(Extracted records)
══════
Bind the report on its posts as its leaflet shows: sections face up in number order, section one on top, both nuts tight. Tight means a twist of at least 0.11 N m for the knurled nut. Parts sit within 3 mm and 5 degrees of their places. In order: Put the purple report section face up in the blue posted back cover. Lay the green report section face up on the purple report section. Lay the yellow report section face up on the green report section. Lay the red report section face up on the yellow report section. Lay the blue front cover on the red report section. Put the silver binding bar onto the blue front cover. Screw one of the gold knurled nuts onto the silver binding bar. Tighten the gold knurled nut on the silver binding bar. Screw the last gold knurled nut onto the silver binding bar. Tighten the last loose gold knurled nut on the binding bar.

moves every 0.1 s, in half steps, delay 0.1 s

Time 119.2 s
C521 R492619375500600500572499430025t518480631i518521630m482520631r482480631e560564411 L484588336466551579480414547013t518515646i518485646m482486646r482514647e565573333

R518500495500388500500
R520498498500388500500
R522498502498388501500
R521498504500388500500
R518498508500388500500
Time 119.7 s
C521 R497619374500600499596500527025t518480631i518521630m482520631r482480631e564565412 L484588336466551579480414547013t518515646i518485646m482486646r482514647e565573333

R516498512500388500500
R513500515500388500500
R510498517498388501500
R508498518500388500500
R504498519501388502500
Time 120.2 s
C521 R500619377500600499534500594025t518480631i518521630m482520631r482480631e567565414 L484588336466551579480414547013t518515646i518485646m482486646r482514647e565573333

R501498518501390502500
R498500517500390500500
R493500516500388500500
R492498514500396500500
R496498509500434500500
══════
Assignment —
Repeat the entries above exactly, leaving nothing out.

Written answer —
Bind the report on its posts as its leaflet shows: sections face up in number order, section one on top, both nuts tight. Tight means a twist of at least 0.11 N m for the knurled nut. Parts sit within 3 mm and 5 degrees of their places. In order: Put the purple report section face up in the blue posted back cover. Lay the green report section face up on the purple report section. Lay the yellow report section face up on the green report section. Lay the red report section face up on the yellow report section. Lay the blue front cover on the red report section. Put the silver binding bar onto the blue front cover. Screw one of the gold knurled nuts onto the silver binding bar. Tighten the gold knurled nut on the silver binding bar. Screw the last gold knurled nut onto the silver binding bar. Tighten the last loose gold knurled nut on the binding bar.

moves every 0.1 s, in half steps, delay 0.1 s

Time 119.2 s
C521 R492619375500600500572499430025t518480631i518521630m482520631r482480631e560564411 L484588336466551579480414547013t518515646i518485646m482486646r482514647e565573333

R518500495500388500500
R520498498500388500500
R522498502498388501500
R521498504500388500500
R518498508500388500500
Time 119.7 s
C521 R497619374500600499596500527025t518480631i518521630m482520631r482480631e564565412 L484588336466551579480414547013t518515646i518485646m482486646r482514647e565573333

R516498512500388500500
R513500515500388500500
R510498517498388501500
R508498518500388500500
R504498519501388502500
Time 120.2 s
C521 R500619377500600499534500594025t518480631i518521630m482520631r482480631e567565414 L484588336466551579480414547013t518515646i518485646m482486646r482514647e565573333

R501498518501390502500
R498500517500390500500
R493500516500388500500
R492498514500396500500
R496498509500434500500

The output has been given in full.